No the two do not have anything to do with each other but just describing my day. It started to get on the road early to get to a site an hour away where we are creating a Revit model of an existing building. The building has 5 structures inter-joined over the years with the oldest dating to 1761 and the youngest being a large addition in 1984. Multiple construction methods, floor levels, etc. make it a challenge but utilizing our PPLT (Point to Point Laser Technology) made the base model creation pretty quick, considering. I then realized I signed myself up for two engagements, one was the Boston Revit User Group meetup hosted by Shepley Bullfinch and the other other was a Tech Tuesday hosted at Microsoft’s NERD (New England Research Development) Center, clever, no?
I was impressed with the meetup group because you had a large amount of people from different companies and disciplines discussing Revit and best practices.
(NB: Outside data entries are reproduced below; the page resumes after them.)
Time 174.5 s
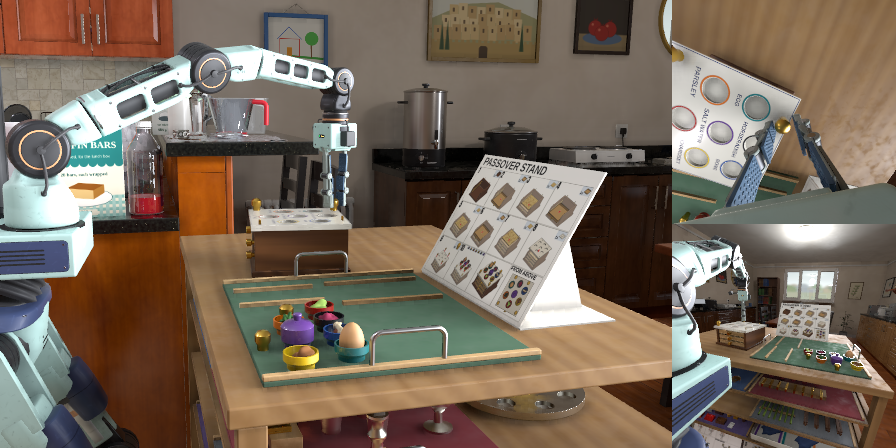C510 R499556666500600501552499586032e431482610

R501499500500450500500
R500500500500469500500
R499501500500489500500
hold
While I was only able to stay for one of three presentations everyone was open in discussing the project and how they went about it, how to set up projects for programming and even rendering tips were coming out of the audience. I think any environment where people are freely sharing ideas a great place, and it seems Revit and BIM requires this kind of collaboration and it was refreshing. I then hustled across the river to Cambridge and the NERD center to see what was up, collect my free drink ticket and take part of the free pizza. Harmonix was there and had set up Rock Band- Beatles on the main part of the floor which was being displayed on a huge screen, I would recommend playing rock band in this format if you can swing it. Lively crew and I saw some gray beards walking around which I believe were some of the original engineers at BBN.
Also found out the first project from GSA award should be out by Friday. I feel fortunate to be part of the team that won one of the awards but its going to be interesting to see how the multi-disciplinary jigsaw puzzle is going to be put together. And got a call from Australia, at my house, from a person about PointKnown, the pencil scratched note from my wife mentioned ‘distribution.’ Saddle up.